The article discusses the issue of oil field pollution in Oklahoma, focusing on the impact of toxic wastewater from oil and gas operations on local communities. It highlights the case of Kara Meredith, whose home was contaminated by oil leaking from an old, unplugged well. The article also covers the role of the Oklahoma Corporation Commission in regulating the industry and mentions a documentary by The Frontier and ProPublica investigating this environmental crisis.

Kara Meredith can tell you the exact day her life turned upside down: Aug. 23, 2025.

She was at her home in Fort Gibson, Oklahoma, caring for her 5-week-old son, when one of her daughters ran to tell her there was water all over the bathroom floor. Her husband, Mitch Meredith, wasn’t worried — until he saw the dark liquid bubbling up around the base of the bathtub. Mitch and his relatives worked all night trying to contain it. It was near dawn when his uncle said, “This is oil.”

The United States is the largest oil and gas producer in the world. All of that drilling produces hundreds of billions of gallons of toxic wastewater each year. For decades, energy companies have disposed of that briny fluid by shooting it back underground using high-pressure injection wells. But across Oklahoma, the fluid is spreading uncontrollably belowground, blasting out of old, unplugged wells, polluting land and contaminating drinking water.
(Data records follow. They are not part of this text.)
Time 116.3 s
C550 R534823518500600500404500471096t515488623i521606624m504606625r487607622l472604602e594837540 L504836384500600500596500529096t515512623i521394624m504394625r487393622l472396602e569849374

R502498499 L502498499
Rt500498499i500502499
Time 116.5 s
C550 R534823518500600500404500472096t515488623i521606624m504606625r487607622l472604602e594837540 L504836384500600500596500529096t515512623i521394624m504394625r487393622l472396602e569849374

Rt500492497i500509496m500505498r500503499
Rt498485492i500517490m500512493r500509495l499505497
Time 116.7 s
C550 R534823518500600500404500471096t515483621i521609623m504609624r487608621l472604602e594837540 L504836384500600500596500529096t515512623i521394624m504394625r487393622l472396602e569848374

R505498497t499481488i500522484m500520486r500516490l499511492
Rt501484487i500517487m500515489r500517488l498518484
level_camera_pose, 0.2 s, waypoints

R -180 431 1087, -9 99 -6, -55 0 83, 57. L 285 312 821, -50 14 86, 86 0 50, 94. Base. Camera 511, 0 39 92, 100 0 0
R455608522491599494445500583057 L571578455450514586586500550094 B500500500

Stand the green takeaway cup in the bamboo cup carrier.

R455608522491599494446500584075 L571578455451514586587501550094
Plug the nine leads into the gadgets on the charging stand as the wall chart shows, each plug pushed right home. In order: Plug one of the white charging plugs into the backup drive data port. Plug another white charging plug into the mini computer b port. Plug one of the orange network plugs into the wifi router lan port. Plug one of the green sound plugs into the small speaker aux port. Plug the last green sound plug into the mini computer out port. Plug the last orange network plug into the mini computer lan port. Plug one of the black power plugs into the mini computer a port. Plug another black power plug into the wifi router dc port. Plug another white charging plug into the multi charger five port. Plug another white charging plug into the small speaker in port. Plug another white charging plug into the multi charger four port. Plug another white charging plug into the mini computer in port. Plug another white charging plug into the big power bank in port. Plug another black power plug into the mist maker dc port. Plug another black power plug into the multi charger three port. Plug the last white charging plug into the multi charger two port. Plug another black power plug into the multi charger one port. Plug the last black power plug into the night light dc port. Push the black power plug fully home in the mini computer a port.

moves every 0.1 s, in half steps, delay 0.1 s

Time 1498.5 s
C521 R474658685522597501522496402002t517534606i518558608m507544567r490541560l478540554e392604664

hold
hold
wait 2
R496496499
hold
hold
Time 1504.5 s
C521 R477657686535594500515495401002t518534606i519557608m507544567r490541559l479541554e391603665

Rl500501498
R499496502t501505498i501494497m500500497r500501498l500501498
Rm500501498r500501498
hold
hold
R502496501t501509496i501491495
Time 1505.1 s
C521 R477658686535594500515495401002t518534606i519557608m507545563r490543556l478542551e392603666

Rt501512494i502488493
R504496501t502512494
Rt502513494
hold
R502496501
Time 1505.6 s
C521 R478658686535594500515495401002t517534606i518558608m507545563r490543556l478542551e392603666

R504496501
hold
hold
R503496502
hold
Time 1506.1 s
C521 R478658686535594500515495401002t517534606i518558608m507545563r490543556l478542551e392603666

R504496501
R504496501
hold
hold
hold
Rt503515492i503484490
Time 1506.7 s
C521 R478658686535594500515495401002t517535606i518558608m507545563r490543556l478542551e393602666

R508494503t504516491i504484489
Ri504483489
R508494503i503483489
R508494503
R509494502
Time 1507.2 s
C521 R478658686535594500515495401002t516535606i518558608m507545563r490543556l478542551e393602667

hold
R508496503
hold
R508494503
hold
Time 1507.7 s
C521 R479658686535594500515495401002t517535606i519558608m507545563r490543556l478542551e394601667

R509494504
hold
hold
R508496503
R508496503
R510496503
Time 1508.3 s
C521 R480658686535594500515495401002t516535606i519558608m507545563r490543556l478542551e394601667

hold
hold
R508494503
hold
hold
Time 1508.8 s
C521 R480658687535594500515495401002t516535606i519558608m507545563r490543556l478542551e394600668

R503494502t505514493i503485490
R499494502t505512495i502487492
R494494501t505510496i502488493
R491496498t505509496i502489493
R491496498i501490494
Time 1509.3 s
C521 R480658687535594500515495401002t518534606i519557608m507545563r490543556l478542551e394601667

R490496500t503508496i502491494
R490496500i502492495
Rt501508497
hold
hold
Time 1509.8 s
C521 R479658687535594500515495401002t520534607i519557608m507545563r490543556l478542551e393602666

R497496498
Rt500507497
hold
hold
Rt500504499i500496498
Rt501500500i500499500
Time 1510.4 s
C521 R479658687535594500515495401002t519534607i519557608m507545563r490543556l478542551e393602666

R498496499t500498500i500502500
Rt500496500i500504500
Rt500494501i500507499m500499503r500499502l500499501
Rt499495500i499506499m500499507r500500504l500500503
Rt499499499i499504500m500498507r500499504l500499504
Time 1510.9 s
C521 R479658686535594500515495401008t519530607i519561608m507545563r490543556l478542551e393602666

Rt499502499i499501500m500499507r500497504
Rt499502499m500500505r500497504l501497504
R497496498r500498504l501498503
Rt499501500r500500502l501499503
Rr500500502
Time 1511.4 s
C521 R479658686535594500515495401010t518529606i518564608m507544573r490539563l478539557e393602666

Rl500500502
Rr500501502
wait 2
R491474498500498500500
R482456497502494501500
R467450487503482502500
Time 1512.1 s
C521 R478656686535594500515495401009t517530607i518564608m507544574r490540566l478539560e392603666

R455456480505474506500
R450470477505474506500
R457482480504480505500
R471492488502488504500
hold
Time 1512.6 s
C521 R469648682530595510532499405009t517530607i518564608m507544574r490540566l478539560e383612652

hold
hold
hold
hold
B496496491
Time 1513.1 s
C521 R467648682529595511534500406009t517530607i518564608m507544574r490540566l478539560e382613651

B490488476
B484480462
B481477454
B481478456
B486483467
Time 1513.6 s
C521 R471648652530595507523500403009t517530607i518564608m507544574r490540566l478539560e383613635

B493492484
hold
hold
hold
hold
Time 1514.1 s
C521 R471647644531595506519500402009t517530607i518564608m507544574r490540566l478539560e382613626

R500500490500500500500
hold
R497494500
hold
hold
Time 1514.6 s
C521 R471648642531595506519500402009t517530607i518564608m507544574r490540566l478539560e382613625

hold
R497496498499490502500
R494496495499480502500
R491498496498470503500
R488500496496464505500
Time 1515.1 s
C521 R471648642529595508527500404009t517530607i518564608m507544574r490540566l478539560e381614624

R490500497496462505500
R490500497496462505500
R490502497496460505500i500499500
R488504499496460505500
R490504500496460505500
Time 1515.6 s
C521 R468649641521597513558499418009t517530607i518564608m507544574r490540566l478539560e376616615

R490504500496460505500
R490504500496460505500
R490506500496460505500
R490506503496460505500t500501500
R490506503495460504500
In a new documentary from The Frontier and ProPublica, reporter Nick Bowlin investigates a scourge of oil field wastewater seeping into the lives of Oklahomans, about half of whom live within a mile of an oil and gas operation.

His reporting takes him to the headquarters of the Oklahoma Corporation Commission, the state agency tasked with regulating oil and gas. The agency told Bowlin that it is committed to “doing the right thing, holding operators accountable, protecting Oklahoma and its resources, and providing fair and balanced regulation.” But as Bowlin continues to dig, he discovers he is far from the first one to raise the alarm about what’s happening in Oklahoma.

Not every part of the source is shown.